Onlangs lag mijn 5-jarige zoon een week in het ziekenhuis vanwege een hartoperatie. Dit was een spannende en ingrijpende gebeurtenis. Om ingrepen zoals het plaatsen van een infuus, het verwijderen van een drain en bloedafnames zo goed mogelijk te laten verlopen, heb ik veelvuldig gebruik gemaakt van de tips in deze blog.
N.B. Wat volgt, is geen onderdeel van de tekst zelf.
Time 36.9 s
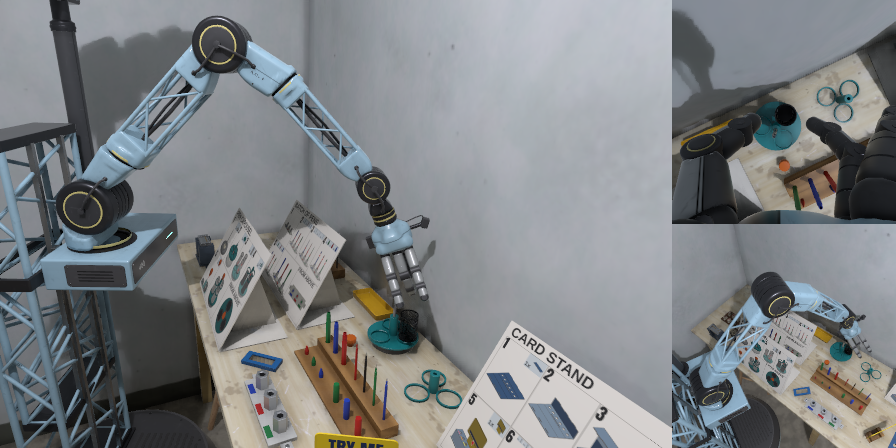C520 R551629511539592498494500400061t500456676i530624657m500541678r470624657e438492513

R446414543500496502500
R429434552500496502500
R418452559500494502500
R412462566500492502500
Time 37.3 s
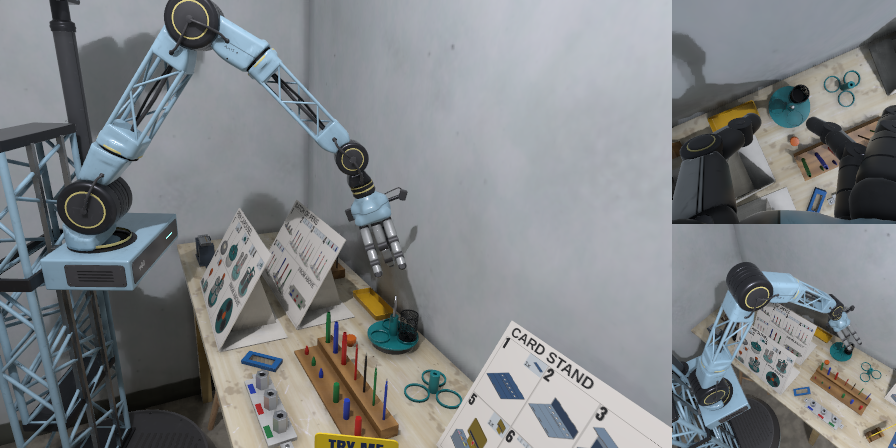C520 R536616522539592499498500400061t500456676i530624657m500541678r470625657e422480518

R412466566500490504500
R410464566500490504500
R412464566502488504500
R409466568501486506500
Omdat ik er zelf veel aan gehad heb, deel ik ze graag.
Natuurlijk is het niet leuk als je kind zoiets moet ondergaan, maar weet dus dat er dingen zijn die je als ouder kunt doen om hierbij te helpen. Overleg ook vooral met je zorgverlener(s) om samen tot een goed plan te komen.
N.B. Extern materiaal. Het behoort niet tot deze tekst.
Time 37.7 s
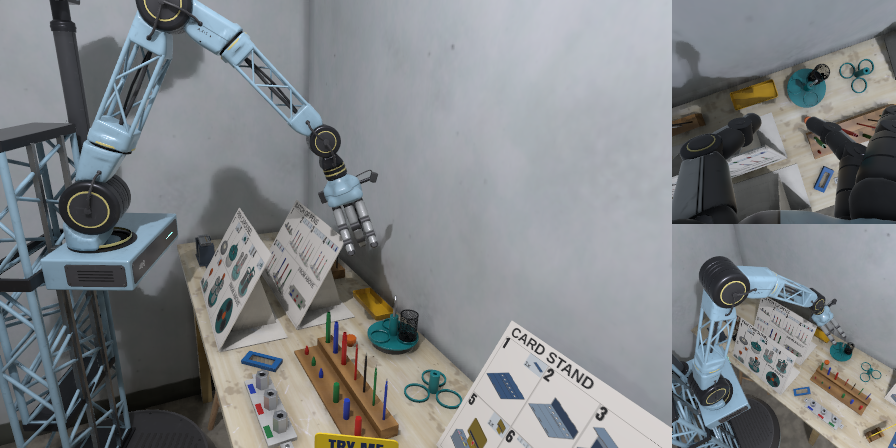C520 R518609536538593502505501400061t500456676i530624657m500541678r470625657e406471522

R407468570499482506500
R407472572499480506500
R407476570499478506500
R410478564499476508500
Ik heb de inhoud van deze blog ook in een Podcast opgenomen (zie hieronder).
Je vindt de podcast ook in Spotify en Apple Podcasts (iTunes).
1. Bereid je kind voor
Leg uit wat er gaat gebeuren. Doe dit eventueel met behulp van een boekje of filmpje. Gebruik hierbij zoveel mogelijk neutrale of positieve bewoordingen, zoals “Je krijgt medicijnen om te zorgen dat je gezond blijft/ beter wordt”.
Om mijn zoontje (5) voor te bereiden op de ziekenhuisopname en operatie gebruikten wij het boekje Hartsvriendjes van de Hartstichting over Kris Krokodil.
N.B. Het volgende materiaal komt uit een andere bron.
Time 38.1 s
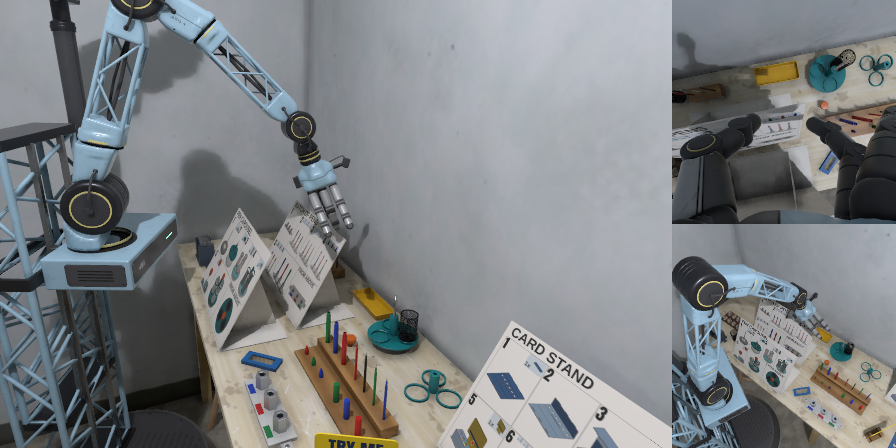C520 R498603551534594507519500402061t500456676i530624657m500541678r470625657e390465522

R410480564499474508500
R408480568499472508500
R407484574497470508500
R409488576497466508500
2. Vermijd woorden als ‘pijn’ en ‘prikken’
Wanneer je dingen zegt als: “Het gaat even pijn doen” of “Komt de prik”, creëer je een negatieve verwachting en zet je kind zich schrap, waardoor het juist meer angst en pijn zal ervaren.
Voor veel ouders & zorgverleners gaat dit tegen hun intuïtie in, omdat ze eerlijk willen zijn tegen het kind. Inmiddels is echter duidelijk dat het niet helpend is om op deze manier de aandacht te vestigen op de prik en/of de pijn. Bovendien: een prik hóeft niet per se pijn te doen, dus vul dat vooral niet in.
3. Leid je kind af
Afleiding met een filmpje, spelletje, boek of door te kletsen over iets leuks zorgt ervoor dat je kind de aandacht daarbij heeft en niet/ minder gefocust is op de ingreep. “Kom, wij kijken Peppa Big, dan kan de dokter zijn/haar werk goed doen. Wat zie ik daar…?”
4. Één stem
Om voor rust en gerichte aandacht te zorgen, helpt het wanneer er tijdens de ingreep maar één persoon tegen je kind praat. Spreek van tevoren af wie dit is.
5. Rustig ademhalen
Moedig je kind aan om rustig door te ademen. In via de neus, uit via de mond. Doe het voor en zeg: “Blaas maar lekker uit, dan gaat het nóg beter”. Dat helpt om ontspannen te blijven.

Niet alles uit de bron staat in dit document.